Le macchinazioni mentali che servono per elaborare il nome di una nuova attività possono dare gli esiti più disparati. Figuriamoci, poi, se sono due le teste che elaborano e che devono raggiungere una sintesi. E se questa attività si occupa di comunicazione: un nome che è già portfolio.
Giorni faticosi e appassionati, a tratti divertenti. Cercavamo qualcosa di originale, di insolito, niente di pretenzioso o altisonante.
La lingua maori è sembrata quasi da subito fare al caso nostro: suoni curiosi, rimandi esotici.

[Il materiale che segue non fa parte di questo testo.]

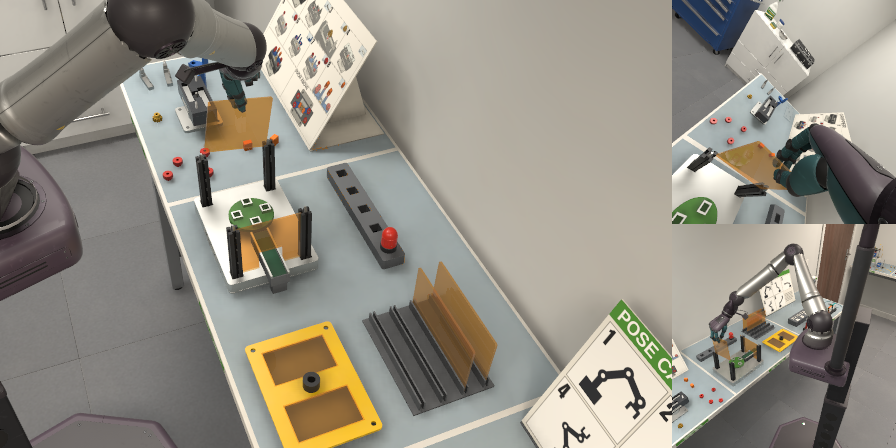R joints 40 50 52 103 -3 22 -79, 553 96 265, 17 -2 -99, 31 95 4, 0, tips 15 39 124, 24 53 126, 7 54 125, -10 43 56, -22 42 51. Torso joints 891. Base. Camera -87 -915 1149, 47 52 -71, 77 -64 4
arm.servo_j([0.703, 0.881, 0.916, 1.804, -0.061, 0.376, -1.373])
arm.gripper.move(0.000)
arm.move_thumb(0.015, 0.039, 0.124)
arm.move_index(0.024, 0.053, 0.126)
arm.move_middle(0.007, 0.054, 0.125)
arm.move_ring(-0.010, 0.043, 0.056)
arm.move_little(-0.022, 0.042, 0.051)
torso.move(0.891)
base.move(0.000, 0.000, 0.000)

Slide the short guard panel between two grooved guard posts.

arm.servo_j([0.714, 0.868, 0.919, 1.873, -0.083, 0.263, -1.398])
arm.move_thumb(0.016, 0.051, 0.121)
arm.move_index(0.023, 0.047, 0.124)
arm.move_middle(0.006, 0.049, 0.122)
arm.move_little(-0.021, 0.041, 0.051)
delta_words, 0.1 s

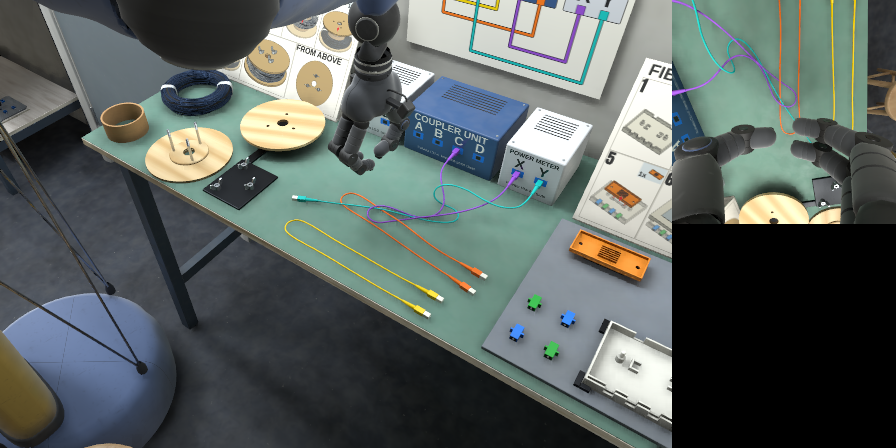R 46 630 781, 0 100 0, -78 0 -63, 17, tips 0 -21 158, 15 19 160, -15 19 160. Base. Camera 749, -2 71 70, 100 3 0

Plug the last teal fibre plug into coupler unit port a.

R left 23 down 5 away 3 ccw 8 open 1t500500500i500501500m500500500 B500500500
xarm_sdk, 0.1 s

Va detto tuttavia, o per nostra fortuna, che la cerchia di lemmi papabili di questo idioma per il nostro scopo era davvero ristretta.

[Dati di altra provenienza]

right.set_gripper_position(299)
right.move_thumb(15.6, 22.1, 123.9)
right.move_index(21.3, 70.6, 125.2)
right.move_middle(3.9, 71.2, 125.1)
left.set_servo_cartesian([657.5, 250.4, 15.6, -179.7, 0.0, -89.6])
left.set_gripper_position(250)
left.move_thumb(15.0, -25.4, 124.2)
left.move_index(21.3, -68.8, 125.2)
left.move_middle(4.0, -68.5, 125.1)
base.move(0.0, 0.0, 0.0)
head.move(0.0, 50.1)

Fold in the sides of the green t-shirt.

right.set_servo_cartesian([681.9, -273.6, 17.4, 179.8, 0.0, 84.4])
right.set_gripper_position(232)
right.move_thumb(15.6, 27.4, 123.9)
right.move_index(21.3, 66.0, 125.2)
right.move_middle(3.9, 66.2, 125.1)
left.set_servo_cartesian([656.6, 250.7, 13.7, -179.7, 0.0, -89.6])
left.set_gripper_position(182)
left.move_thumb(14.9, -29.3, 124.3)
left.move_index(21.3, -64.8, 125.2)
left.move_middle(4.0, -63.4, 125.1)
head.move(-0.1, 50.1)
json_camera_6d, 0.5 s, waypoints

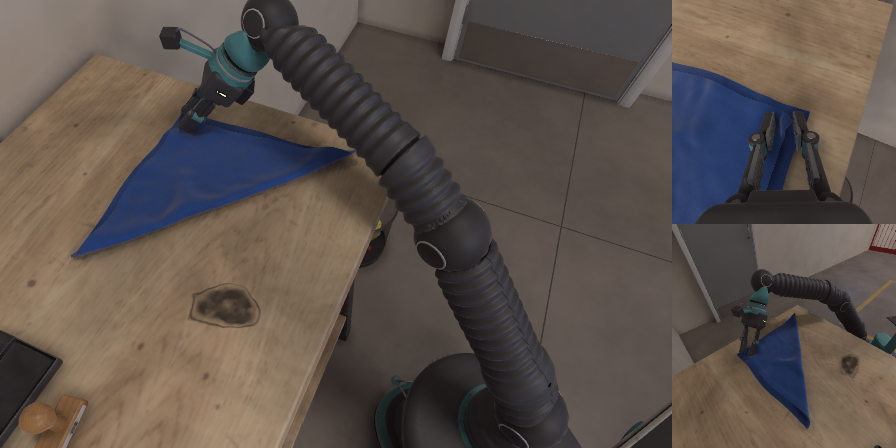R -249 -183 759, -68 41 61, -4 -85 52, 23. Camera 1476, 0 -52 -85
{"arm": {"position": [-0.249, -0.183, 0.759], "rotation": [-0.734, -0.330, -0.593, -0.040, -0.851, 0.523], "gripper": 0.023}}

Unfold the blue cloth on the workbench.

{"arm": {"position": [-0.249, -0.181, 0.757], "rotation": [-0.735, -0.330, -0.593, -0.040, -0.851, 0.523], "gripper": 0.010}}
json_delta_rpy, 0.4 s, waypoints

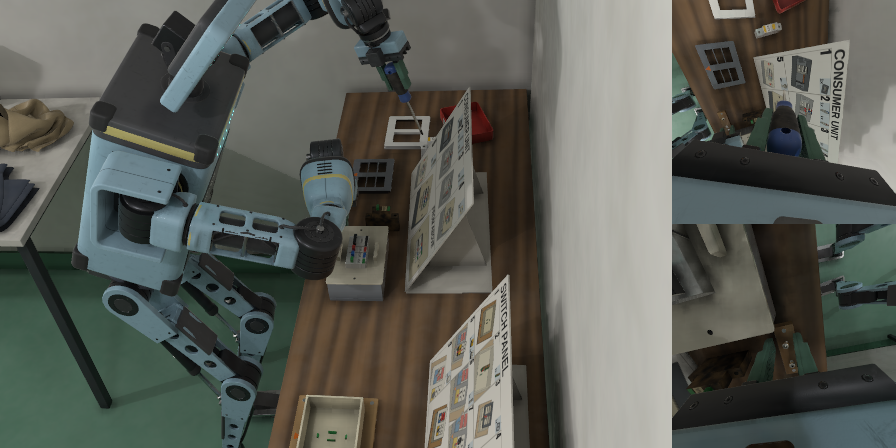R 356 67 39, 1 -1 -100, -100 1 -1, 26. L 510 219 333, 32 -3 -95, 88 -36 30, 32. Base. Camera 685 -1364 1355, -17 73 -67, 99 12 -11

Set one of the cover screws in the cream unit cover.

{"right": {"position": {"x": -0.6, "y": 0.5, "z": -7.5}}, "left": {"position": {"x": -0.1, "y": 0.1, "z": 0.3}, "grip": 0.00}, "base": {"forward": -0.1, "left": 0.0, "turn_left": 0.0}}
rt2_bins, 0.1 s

Scartando parole dal significato interessante, ma impronunciabili, oppure melodiose ma ingestibili, la scrematura ha prodotto due, massimo tre, opzioni. Tra queste Kaupapa, che in Maori significa “progetto”, “programma”.
Sì forse questa era la più cacofonica della rosa, ma tant’è. Kaupapa ci rappresenta, così come il suo senso, che ha in sé l’istanza di qualcosa in divenire.
Una volta verificata la genuinità della nostra ricerca, siamo passate all’ideazione grafica.
Serviva un segno caratterizzante, un pittogramma che accompagnasse il logo.
Ci è sembrato naturale attingere anche per questo dalla cultura Maori che, com’è noto, è ricca di rappresentazioni tribali. L’ispirazione è venuta da una delle varianti del Sole Maori, che simboleggia l'”energia”, questo
Estrapolata la situazione centrale, cioè il gruppo di pistilli bianchi quasi intrecciati tra loro, l’abbiamo poi elaborata per renderla più grafica possibile e allontanarci così dall’estetica Maori, poiché, mantenere anche quella, cominciava ad essere fuorviante rispetto alla mission del laboratorio.
Il risultato è un diagramma costituito da elementi che sembrano interagire tra loro, come un team di persone (il pallino ricorda la testa di un uomo, no?), in un contesto circolare ma aperto, energico.
L’elemento verde che si differenzia dagli altri non è solo un tocco d’artista, ma richiama l’unicità di ogni persona, e di ogni progetto, come spiegato in homepage accanto all’amantide pazzerella.
Il logo: doveva essere semplice e legare perfettamente con il pittogramma.
Infine, massima intesa sulla scelta dei colori verde e nero.